Cloud computing is a service model for large-scale distributed computing. It is based on converged infrastructure and a set of common services over which applications can be deployed and run over the network. This will cause a deluge of digital information requiring a big data analytics with magnitudes never seen before.

Cloud Computing is the real enabler of the democratization of technologies that will transform our society. It means Artificial Intelligence and its related technologies are available to everyone.

The goal of this course is to help students to understand this profound transformation that is causing Cloud Computing and related emerging technologies such as Artificial Intelligence. This course will encourage their desire to want to delve further into this exciting world of technology and become actively involved.

This course will review Cloud Computing technologies which will shape our near future, as well as attempt to visualize in which direction this technology will take us. The course will pay special attention to the relation of Cloud Computing with advanced analytics technologies (such as Artificial Intelligence in general and Deep Learning technologies in particular). We will look under the hood of these advanced analytics services in the Cloud, either in terms of software or hardware, in order to understand how their high-performance requirements can be provided. This year we will focus on the last part of the course in the software that enables DL applications (focusing on one case study based in Keras).

The practical component is an important part of this subject. In this course the “learn by doing” method is used, with a set of Hands-on that the students must carry out throughout the course.

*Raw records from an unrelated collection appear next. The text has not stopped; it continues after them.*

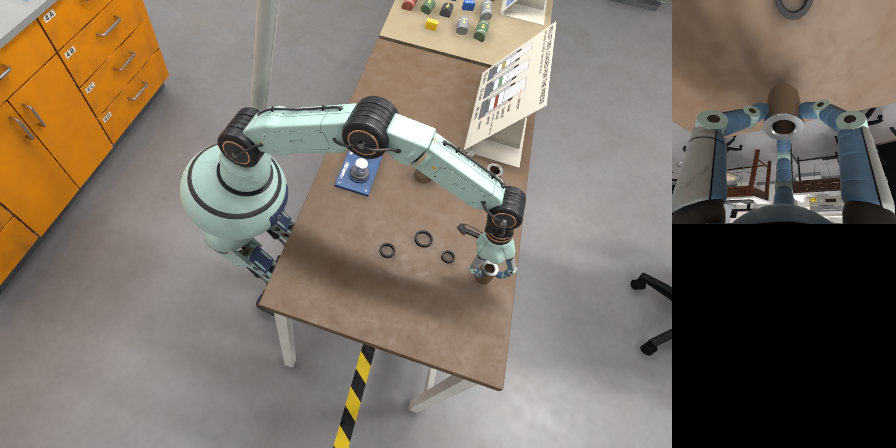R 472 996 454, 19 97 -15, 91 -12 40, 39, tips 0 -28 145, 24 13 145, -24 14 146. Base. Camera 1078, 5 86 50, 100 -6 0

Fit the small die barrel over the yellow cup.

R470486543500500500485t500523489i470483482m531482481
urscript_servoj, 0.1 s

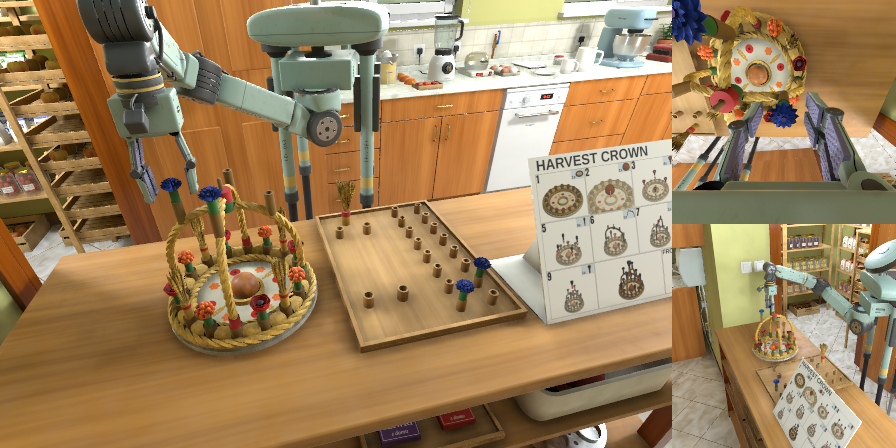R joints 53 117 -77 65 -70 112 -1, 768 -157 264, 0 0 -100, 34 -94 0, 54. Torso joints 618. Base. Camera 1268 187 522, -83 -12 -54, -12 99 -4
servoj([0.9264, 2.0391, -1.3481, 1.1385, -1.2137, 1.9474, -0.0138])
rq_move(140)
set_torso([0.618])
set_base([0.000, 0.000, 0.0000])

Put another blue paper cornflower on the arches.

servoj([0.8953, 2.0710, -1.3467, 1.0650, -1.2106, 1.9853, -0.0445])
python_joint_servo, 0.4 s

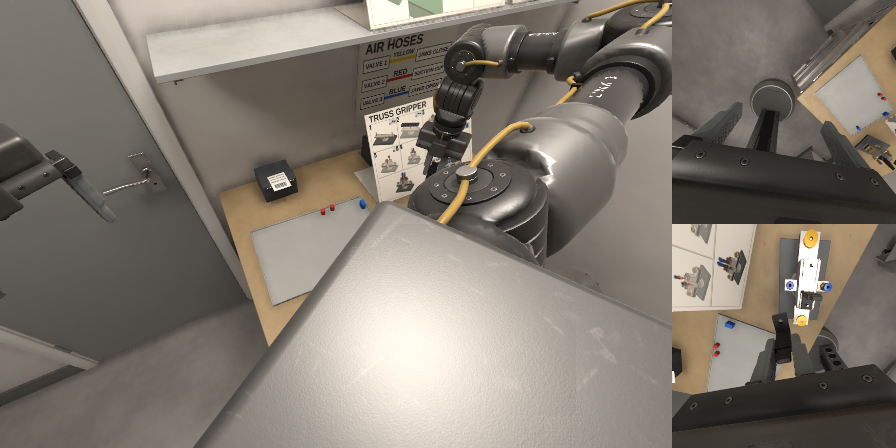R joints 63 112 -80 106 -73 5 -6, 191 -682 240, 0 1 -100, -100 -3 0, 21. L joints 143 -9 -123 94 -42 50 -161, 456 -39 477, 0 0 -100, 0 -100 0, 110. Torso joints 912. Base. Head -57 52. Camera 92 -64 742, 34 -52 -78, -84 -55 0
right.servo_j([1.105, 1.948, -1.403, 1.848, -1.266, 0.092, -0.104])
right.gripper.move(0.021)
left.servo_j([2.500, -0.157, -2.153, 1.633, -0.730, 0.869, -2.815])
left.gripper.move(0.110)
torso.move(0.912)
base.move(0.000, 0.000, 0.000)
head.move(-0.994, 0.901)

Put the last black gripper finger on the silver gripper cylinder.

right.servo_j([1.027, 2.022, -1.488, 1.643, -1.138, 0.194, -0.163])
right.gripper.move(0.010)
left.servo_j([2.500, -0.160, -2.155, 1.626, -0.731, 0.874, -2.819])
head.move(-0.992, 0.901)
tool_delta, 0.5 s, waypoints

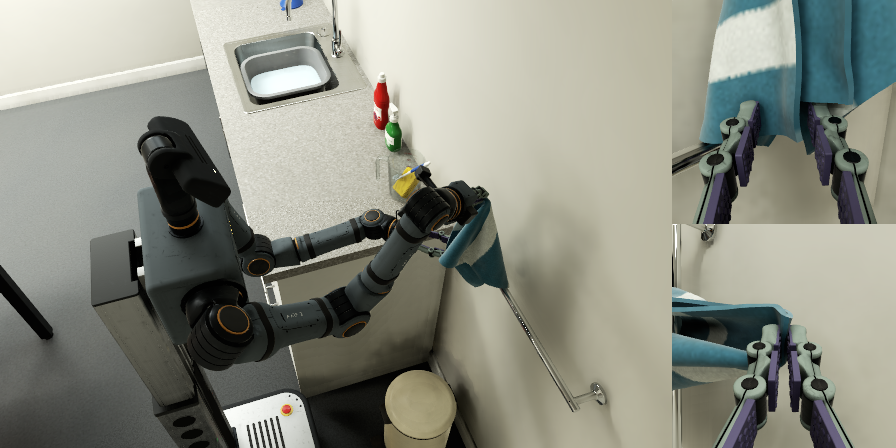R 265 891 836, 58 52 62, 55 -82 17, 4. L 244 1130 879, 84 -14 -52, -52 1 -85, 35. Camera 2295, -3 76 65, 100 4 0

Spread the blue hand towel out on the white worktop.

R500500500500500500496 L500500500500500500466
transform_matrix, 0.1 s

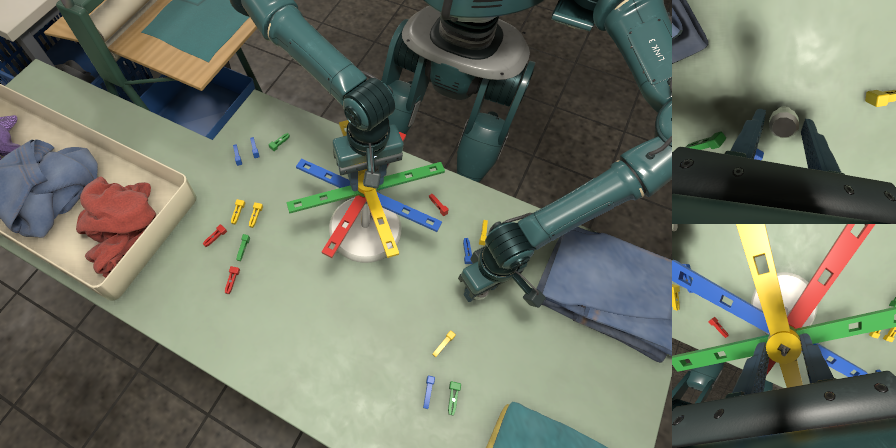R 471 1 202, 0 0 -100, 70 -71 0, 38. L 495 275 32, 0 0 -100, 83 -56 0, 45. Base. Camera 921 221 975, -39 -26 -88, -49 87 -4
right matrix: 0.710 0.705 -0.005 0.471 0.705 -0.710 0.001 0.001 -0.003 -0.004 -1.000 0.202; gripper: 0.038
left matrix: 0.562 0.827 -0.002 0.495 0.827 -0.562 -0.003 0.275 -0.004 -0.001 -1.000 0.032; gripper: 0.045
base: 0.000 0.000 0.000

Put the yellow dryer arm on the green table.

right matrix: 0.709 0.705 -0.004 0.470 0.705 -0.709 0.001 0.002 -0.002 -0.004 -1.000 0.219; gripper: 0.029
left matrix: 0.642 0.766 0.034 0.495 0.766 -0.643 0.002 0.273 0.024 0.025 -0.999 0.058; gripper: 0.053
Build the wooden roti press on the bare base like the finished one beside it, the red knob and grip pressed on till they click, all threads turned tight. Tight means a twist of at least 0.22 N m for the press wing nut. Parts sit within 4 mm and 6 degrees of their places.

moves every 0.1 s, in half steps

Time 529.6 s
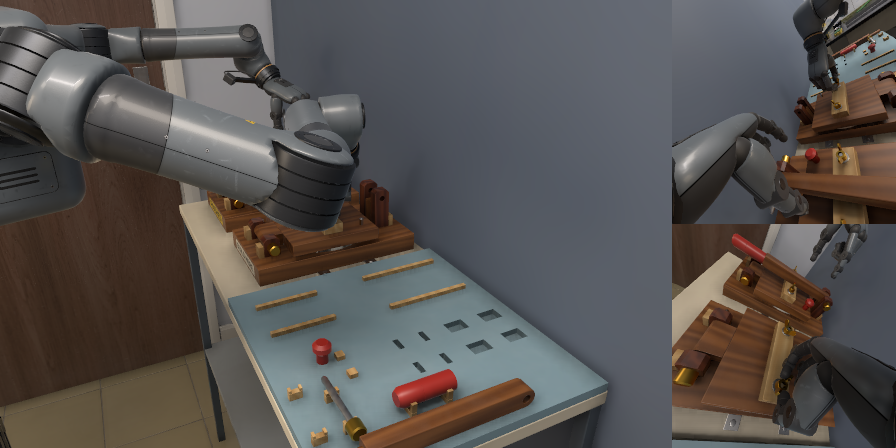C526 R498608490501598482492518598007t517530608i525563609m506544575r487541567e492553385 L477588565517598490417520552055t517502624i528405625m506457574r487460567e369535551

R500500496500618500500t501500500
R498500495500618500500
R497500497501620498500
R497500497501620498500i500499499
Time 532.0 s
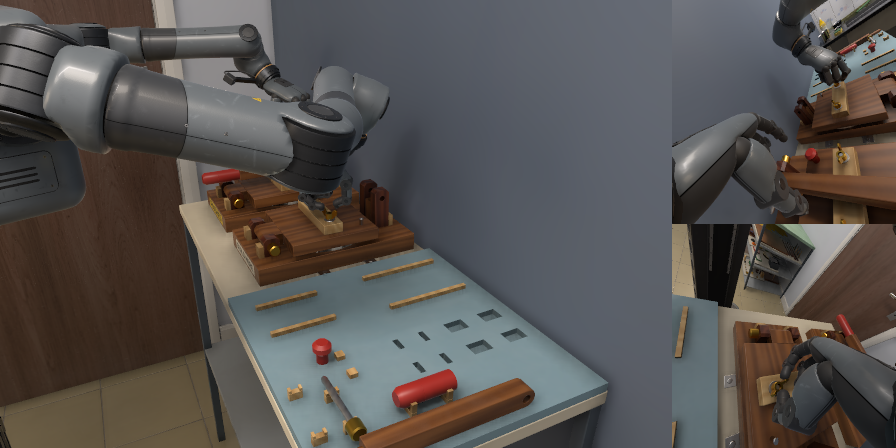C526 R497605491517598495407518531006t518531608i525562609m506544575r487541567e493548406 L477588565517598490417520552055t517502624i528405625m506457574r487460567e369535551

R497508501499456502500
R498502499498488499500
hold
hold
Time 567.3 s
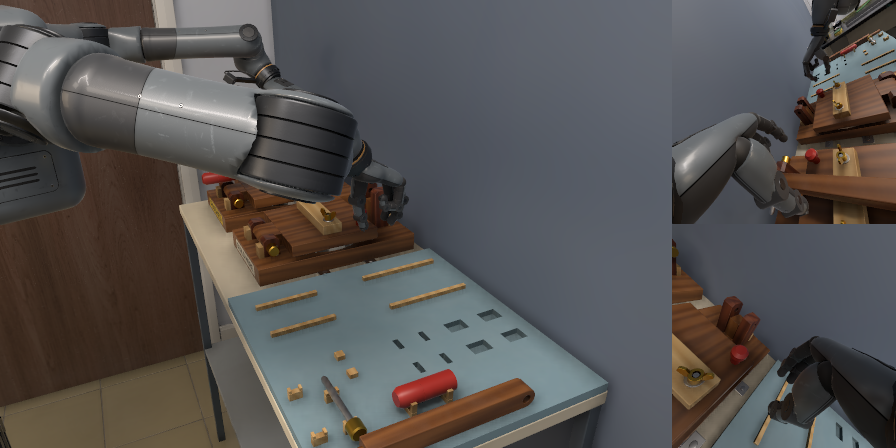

The course will be marked by a continuous assessment which ensures constant and steady work. The method is also based on teamwork and a ‘learn to learn' approach reading and presenting related topics in short presentations. Thus the student is able to adapt and anticipate new technologies that will arise in the coming years.

(2019 course edition will be in Spanish and it will begin on April 2nd)

Teachers

Person in charge

  • Jordi Torres Viñals ( )

Weekly hours

Theory
2
Problems
0
Laboratory
2
Guided learning
0
Autonomous learning
7.1

Competences

Technical Competences of each Specialization

Direcció i gestió

  • CDG1 - Capability to integrate technologies, applications, services and systems of Informatics Engineering, in general and in broader and multicisciplinary contexts.

Especifics

  • CTE6 - Capability to design and evaluate operating systems and servers, and applications and systems based on distributed computing.
  • CTE9 - Capability to apply mathematical, statistical and artificial intelligence methods to model, design and develop applications, services, intelligent systems and knowledge-based systems.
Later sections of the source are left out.